Speaking of my type. “Clara was involved in a small accident this morning and I happened to be walking by.” It’s almost to the word what I sent her in the text earlier, but if there’s anything I’ve learned from years of lying to people, it’s that a consistent story is better than an overexaggerated one and staying as close to the truth as possible without actually telling it is the key to a good lie.

“What kind of accident? Is she okay? Should I call Doc?” Her brows pull together with concern.

“What happened to no stress?” Everett asks, his blue eyes turning on her.

“I’d be this stressed if I found out my assistant was hurt if I were at home,” she snaps.

“She’s fine,” I reassure her. “A car clipped her and she has a bit of bruising, but I thought it would be best for her to take the day to rest.”

“A car clipped her?” she shrieks and Everett’s head snaps up.

“Calm, Wynter, calm.”

“Like I said, she’s fine. She has some minor bruising, and she’s a little sore. I offered to have Doc check her leg out, but she insisted she was okay.”

“That’s because she thinks she’s an inconvenience to everyone.” Wynter sighs and picks up her phone. “That girl is going to be the death of me. Or you will.” She looks up at Everett through dark lashes. “Could go either way.”

It occurs to me to ask why Clara feels that way, but I can’t show my hand. The people in this room are the closest thing I have to family, but they can never know how obsessed with Clara I am. I’m not good enough for her, and I’ve already made peace with that. The only way I can be in her life is from the shadows, and that’s where I’ll live out the rest of my days. Because I can’t allow my darkness to dim her light, even if I am a selfish asshole in every other part of my life.

“You should have called Doc even if she said no,” Wynter grumbles.

“She was insistent that she didn’t need it. Hell, the fact I got her to stay home today was a challenge in itself.”

Wynter watches me over the top of her phone for long moments and if I were a lesser man, I would be holding my breath under her scrutiny. She’s trying to look through me, trying to see something that I’ve hidden deep down inside where no one can replace it. “You need to go back over there and make sure she’s okay and has everything she needs,” she finally says.

I raise a brow and lean back in my seat defiantly. “Why would I do such a thing, Wynter?”

“Because Everett won’t let me move without calling my doctor, so I figure it’ll be quicker and less painful for everyone involved if you just go.”

The thought of going back to Clara, of caring for her under the guise of it being instructed by her boss, makes something inside me breathe easier at the thought of being close to her, being able to touch her, but the rational part of me tells me it’s a bad idea. The more time I spend with Clara, the worse my obsession is going to get, and I’m worried if it grows too much deeper, I may not be able to control myself or my actions. Too much time with my little Fawn will only end one way, and that’s with my knife slicing her perfect skin as I fuck her pretty little face. “I can’t,” I tell her. “I have a lot of shit to do for The Circle and Rayne said he might have a guy he needs interrogated.”

“I’m sure he can handle that himself, and if Storm asks about The Circle, just send him to me. He’s too scared he’s going to force me into labor to question me.” She giggles and rubs her belly affectionately.
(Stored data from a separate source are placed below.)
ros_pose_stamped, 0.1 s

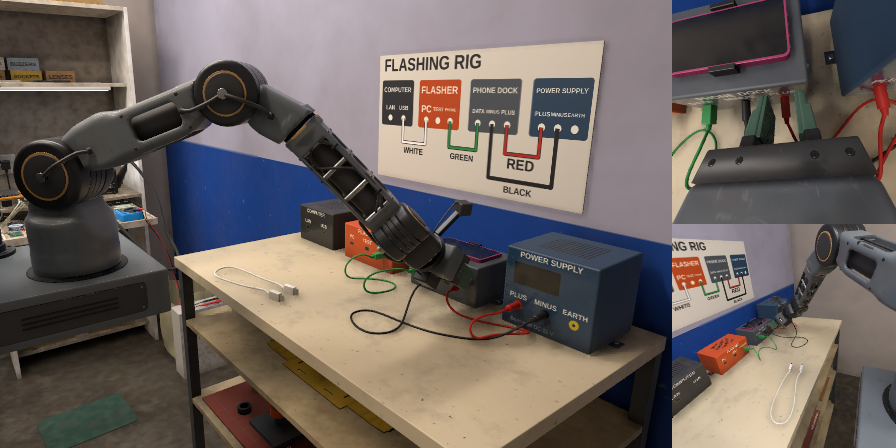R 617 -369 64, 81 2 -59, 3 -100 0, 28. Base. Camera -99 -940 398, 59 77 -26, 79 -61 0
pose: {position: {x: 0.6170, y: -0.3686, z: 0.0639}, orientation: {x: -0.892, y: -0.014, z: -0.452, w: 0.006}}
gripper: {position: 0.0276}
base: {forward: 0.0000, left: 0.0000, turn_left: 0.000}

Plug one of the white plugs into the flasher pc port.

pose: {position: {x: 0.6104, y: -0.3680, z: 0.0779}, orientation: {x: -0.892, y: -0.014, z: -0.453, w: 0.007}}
The whole family, myself included, is over the moon at all the baby news in the Saint James family, but there’s a fresh layer of worry a new generation brings. There’re politics and threats, and so many things the child will be exposed to that they shouldn’t be, and despite the elation, there are concerns too.

I look to Everett in the hope he might be on my side, but he can’t tear his eyes from Wynter for long enough to help me. I bet the asshole hasn’t heard a word I’ve said. He’s too busy watching every move his fiancé makes. “I can drop in some food, but I really can’t stay long,” I concede. It’s not often I bend to the will of another person, but while I’ll never admit it, I, too, am in the mindset that I don’t want to be the one that sets her off.

Wynter gives me a satisfied smile before turning to Everett. “See, no stress.”

She may not be stressed, but I sure as hell am because somehow I have to be in a small apartment with Clara and I’m expected not to act on my obsessions. Fuck.